This leads to one of the most damning consequences:

It makes software unreliable. Even the safest-looking fix can have unexpected consequences once others depend on it. (Which they will, and, unless the fix was added purely on speculation, already do.)

For instance, if you’re writing an HTML parser, and you see a lone ampersand (technically illegal--it should be encoded as &) the liberally accepting thing to do is to display an ampersand, just as if it had been encoded properly. Which is fine, at that moment. If the users knew what had happened, they would probably thank you for soldiering on through the rest of the document and not giving up right there. But in reality they don’t even know it happened, and as the years go by, they will keep turning out pages with unencoded ampersands. (It’s the testers-are-also-users problem again.) New high-end content management systems will be deployed without anyone working with the system even knowing that they’re entering raw HTML into some of the text fields, and that they have to be careful with ampersands (yes, this already happens).

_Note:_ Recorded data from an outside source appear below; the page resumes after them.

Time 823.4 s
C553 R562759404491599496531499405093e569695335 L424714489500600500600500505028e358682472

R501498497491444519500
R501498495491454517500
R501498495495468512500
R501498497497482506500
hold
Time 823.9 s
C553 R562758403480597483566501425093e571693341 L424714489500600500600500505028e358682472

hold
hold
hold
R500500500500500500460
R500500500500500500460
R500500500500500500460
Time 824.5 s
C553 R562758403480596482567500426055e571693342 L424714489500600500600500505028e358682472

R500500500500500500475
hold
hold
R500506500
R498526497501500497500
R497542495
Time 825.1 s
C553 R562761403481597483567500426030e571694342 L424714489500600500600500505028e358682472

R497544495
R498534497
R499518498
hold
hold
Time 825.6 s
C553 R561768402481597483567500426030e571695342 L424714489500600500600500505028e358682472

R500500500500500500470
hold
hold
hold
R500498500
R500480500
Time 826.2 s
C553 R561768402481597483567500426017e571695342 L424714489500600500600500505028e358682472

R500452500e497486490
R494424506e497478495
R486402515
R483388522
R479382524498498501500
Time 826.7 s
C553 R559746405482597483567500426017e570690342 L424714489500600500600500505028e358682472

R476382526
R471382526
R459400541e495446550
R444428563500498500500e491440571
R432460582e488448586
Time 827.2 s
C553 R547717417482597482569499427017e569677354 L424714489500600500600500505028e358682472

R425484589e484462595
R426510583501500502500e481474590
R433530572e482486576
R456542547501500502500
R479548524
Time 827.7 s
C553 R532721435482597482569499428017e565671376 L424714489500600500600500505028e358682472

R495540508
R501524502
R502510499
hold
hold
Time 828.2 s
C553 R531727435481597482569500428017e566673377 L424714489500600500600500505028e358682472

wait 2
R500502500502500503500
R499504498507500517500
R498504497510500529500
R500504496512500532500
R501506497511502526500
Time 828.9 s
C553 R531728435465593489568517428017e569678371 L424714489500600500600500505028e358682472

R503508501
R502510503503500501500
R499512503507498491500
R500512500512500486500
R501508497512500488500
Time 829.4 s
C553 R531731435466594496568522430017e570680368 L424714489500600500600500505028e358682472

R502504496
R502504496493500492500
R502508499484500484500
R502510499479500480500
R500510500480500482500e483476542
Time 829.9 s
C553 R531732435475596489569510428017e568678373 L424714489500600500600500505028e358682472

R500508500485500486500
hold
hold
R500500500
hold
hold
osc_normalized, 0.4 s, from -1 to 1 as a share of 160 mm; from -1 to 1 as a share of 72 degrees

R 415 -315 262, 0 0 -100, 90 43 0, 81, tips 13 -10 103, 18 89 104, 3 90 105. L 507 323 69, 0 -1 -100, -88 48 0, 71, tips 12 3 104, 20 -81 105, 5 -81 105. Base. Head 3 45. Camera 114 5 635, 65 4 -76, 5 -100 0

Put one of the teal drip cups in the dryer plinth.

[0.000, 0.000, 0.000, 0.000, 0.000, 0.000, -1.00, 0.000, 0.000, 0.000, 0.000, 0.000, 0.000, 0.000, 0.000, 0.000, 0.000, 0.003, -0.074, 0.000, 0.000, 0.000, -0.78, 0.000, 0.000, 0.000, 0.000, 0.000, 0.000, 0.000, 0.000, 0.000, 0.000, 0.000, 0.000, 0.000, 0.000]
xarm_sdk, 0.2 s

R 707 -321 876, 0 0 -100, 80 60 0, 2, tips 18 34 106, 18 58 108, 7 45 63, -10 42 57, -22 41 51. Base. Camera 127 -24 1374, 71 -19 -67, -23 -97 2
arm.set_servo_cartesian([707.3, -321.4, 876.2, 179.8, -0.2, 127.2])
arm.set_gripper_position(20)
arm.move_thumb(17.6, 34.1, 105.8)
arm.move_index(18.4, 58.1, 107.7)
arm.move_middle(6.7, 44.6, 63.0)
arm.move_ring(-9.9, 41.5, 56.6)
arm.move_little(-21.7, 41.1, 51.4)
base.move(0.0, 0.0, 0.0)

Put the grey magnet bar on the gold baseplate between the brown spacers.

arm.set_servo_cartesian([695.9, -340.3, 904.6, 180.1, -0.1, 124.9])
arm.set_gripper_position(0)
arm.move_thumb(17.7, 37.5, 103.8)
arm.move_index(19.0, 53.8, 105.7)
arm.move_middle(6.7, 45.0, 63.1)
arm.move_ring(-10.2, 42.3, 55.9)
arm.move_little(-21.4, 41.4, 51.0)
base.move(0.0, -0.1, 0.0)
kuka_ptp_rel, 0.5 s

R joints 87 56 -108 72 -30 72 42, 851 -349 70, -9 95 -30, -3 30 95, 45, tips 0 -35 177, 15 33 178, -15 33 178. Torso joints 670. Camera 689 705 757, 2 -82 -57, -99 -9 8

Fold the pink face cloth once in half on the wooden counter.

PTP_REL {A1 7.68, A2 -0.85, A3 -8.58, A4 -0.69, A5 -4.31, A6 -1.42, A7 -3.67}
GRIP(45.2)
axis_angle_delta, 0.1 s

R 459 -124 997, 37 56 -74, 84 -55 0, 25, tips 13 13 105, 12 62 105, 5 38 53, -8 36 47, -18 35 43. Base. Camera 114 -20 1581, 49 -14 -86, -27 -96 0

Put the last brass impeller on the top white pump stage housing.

A validator may catch the problem if it happens to crop up on the page at the time it’s checked, but most likely, no one will notice until the unlucky day that someone writes a classified for an electric guitar setup saying "For Sale: guitar& $200." Then the amp will just mysteriously disappear on the post, putting a guitar and $200 on sale. (If you think the example is contrived, note that in another attempt to apply Postel’s Law, real-world browsers end up expanding the error domain even further: "guitars&amplifiers" will have three letters dropped out of it, because the first browsers judged that to be most likely what the author intended. However, if you added spaces around the punctuation, whole words would show up. This is the kind of bizarre behaviour that makes people distrust computers.)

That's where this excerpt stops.